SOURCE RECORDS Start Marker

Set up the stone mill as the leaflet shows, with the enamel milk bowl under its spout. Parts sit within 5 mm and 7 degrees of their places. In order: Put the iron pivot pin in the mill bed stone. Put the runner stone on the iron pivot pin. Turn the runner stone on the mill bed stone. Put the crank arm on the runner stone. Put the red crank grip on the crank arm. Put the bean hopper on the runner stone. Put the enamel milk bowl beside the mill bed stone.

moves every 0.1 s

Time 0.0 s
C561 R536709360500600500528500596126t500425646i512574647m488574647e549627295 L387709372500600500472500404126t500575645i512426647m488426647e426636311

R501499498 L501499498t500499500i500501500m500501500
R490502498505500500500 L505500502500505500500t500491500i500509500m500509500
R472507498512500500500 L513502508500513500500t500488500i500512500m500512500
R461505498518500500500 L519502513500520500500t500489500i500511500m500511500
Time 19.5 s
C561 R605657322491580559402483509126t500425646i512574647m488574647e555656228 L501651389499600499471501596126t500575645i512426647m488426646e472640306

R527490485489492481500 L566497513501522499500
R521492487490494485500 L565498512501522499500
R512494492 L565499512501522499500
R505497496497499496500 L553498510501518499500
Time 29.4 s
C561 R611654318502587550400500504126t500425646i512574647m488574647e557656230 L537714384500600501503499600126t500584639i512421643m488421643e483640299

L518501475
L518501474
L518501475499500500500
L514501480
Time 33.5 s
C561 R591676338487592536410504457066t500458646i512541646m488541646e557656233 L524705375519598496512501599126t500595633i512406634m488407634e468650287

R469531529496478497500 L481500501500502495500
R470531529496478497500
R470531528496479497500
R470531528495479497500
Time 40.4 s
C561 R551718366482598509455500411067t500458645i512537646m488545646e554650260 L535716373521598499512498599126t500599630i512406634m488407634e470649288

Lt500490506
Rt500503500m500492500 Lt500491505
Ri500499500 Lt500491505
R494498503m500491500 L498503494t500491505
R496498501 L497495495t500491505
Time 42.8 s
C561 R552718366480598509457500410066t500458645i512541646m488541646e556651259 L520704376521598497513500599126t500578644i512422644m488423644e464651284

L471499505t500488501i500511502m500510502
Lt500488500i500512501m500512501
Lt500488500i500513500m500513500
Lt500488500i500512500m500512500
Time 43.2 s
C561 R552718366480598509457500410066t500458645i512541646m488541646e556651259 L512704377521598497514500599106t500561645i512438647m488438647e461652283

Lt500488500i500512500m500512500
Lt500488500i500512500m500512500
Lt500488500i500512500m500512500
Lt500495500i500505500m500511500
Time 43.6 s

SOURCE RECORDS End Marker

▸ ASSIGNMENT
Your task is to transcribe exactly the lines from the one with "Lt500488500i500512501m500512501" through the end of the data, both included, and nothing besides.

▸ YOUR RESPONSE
Lt500488500i500512501m500512501
Lt500488500i500513500m500513500
Lt500488500i500512500m500512500
Time 43.2 s
C561 R552718366480598509457500410066t500458645i512541646m488541646e556651259 L512704377521598497514500599106t500561645i512438647m488438647e461652283

Lt500488500i500512500m500512500
Lt500488500i500512500m500512500
Lt500488500i500512500m500512500
Lt500495500i500505500m500511500
Time 43.6 s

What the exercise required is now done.